Ahmed Zaki Yamani, architect of the Saudi oil powerhouse, is dead

Ahmed Zaki Yamani, in Doha, December 14, 1976.

He transformed Saudi Arabia into an oil state and rocked the world economy by causing the first oil shock in 1973. Ahmed Zaki Yamani, former Saudi oil minister, died Monday February 22 in London at the age of 90 years. For twenty-four years, from 1962 to 1986, he reigned supreme over Saudi black gold and its economic diplomacy, as irremovable minister of petroleum. “Yamani has become the representative, and the symbol, of the new oil age”, writes Daniel Yergin in Oil Men (Stock, 1991), which recalls that his face had become familiar to the whole world at the time of the first oil shock in 1973.
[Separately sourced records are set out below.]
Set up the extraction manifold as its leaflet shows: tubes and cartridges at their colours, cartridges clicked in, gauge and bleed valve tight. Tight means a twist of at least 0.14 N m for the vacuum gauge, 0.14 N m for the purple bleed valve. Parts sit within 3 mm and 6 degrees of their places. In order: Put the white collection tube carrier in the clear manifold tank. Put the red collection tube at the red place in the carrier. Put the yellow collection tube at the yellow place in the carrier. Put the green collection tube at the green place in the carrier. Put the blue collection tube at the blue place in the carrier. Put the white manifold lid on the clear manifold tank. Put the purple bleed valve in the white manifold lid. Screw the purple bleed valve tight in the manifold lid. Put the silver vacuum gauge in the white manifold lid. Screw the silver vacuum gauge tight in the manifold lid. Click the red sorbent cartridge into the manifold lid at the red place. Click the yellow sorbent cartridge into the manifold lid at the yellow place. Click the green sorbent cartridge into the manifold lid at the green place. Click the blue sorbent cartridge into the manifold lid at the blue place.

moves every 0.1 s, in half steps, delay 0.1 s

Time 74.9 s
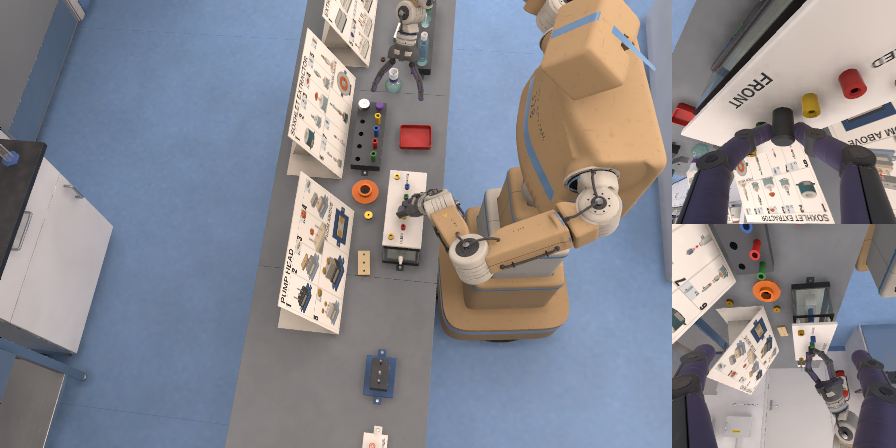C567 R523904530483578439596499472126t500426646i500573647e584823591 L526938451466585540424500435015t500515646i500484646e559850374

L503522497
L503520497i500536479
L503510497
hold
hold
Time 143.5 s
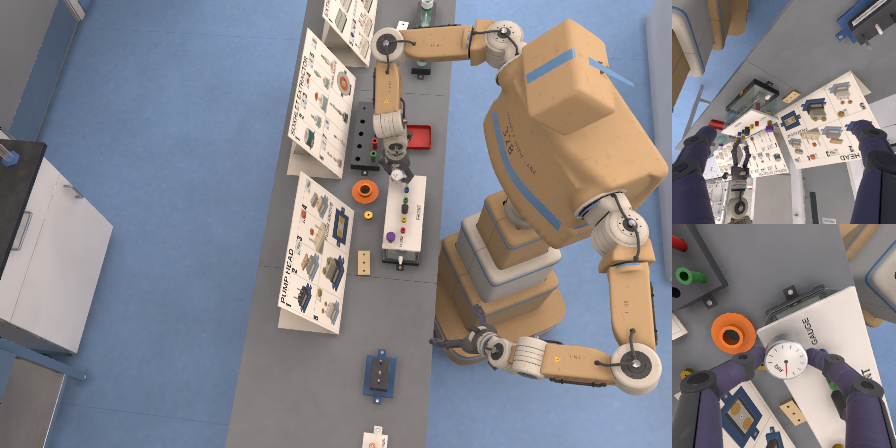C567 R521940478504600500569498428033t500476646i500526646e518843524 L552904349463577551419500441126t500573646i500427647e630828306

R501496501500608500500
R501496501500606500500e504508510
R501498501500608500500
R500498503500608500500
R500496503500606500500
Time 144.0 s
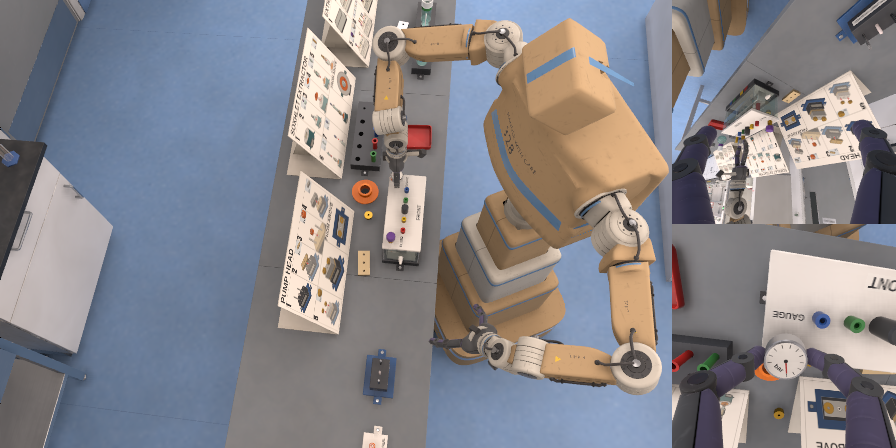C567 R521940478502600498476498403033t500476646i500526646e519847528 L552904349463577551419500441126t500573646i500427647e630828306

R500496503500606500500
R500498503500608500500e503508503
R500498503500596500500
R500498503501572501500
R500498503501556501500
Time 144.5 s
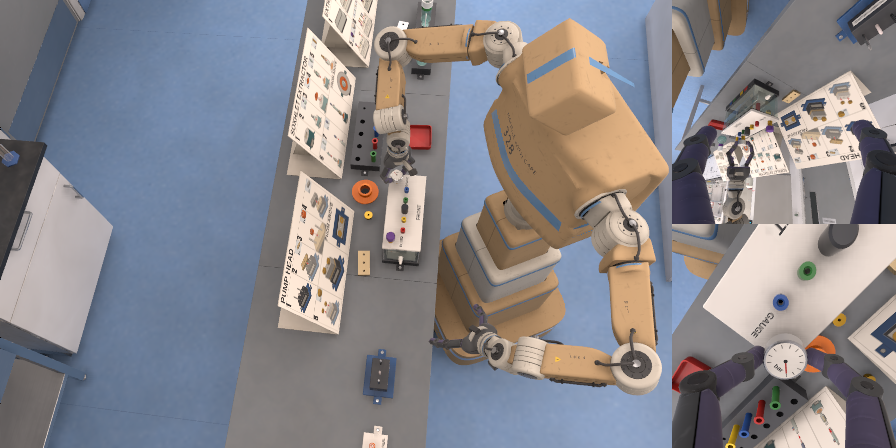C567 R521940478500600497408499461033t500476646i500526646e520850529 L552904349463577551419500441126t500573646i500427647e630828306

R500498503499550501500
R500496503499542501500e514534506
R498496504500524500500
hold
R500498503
A graduate of Cairo University, New York University and Harvard in the United States, he was the first Saudi representative to the Organization of the Petroleum Exporting Countries (OPEC). After the Egyptian and Syrian defeat in the Yom Kippur War against Israel, the Arab countries decide to use the oil weapon to push the West to end their support for the Jewish state and force Tel Aviv to end the occupation of the Palestinian territories.
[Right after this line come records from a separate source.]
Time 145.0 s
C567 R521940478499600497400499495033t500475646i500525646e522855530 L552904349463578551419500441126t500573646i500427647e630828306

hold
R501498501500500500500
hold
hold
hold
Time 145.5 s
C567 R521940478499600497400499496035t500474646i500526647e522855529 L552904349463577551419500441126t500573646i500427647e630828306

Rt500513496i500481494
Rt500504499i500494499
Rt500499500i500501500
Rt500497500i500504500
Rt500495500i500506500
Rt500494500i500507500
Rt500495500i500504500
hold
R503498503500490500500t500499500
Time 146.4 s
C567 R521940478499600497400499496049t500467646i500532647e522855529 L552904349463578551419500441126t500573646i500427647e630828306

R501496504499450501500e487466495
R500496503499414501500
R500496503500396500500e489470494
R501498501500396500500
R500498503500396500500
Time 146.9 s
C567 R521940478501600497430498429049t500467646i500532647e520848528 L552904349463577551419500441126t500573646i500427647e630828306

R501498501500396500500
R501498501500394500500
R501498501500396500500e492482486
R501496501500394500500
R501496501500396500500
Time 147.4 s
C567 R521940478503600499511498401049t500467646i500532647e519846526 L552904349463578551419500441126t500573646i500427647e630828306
OPEC countries hoped sharp price hike would bend Americans, decisive in Israeli victory

Known for his moderate positions and his good relations with the United States, Ahmed Zaki Yamani will be the architect of this strategy which will structurally change the oil markets, causing a major crisis. The OPEC countries hoped that a sharp rise in prices would bend the Americans, who were decisive in the Israeli victory. In fact, the impact is major on the European, Japanese and American economies. The barrel goes from 3 dollars to more than 5, Washington is deprived of Saudi oil and exports are limited. The United States must impose rationing at the pump, energy savings and price controls on gasoline. Sheikh Yamani then becomes the face of intransigence for the Western media.
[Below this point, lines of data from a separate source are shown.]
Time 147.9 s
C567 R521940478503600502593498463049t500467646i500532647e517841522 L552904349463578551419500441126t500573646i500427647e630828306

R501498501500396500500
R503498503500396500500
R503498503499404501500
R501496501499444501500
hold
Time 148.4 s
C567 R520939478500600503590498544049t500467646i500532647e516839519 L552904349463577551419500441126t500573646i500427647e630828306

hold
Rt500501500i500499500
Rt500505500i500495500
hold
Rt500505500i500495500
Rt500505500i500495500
Advocate for price stability

History often holds that this OPEC decision marks the brutal end of the “glorious thirties”. A version now qualified by economists and observers of the oil sector, as the journalist Matthieu Auzanneau notes in his reference book Black gold, the great history of oil (The Discovery, 2015): “This very widespread conception of the Arab OPEC countries, the sole accountants and beneficiaries of the oil shock of 1973 (…) appears unfair to say the least. “ At the time, American oil production was already declining and, above all, the price at which Saudi oil was sold to Westerners and Japanese was derisory. The embargo, far from being primarily a political gesture of solidarity with the Palestinians, is an economic and diplomatic calculation on the part of Saudi Arabia, but also of Iran, then an ally of the Americans, in a complex geopolitical game.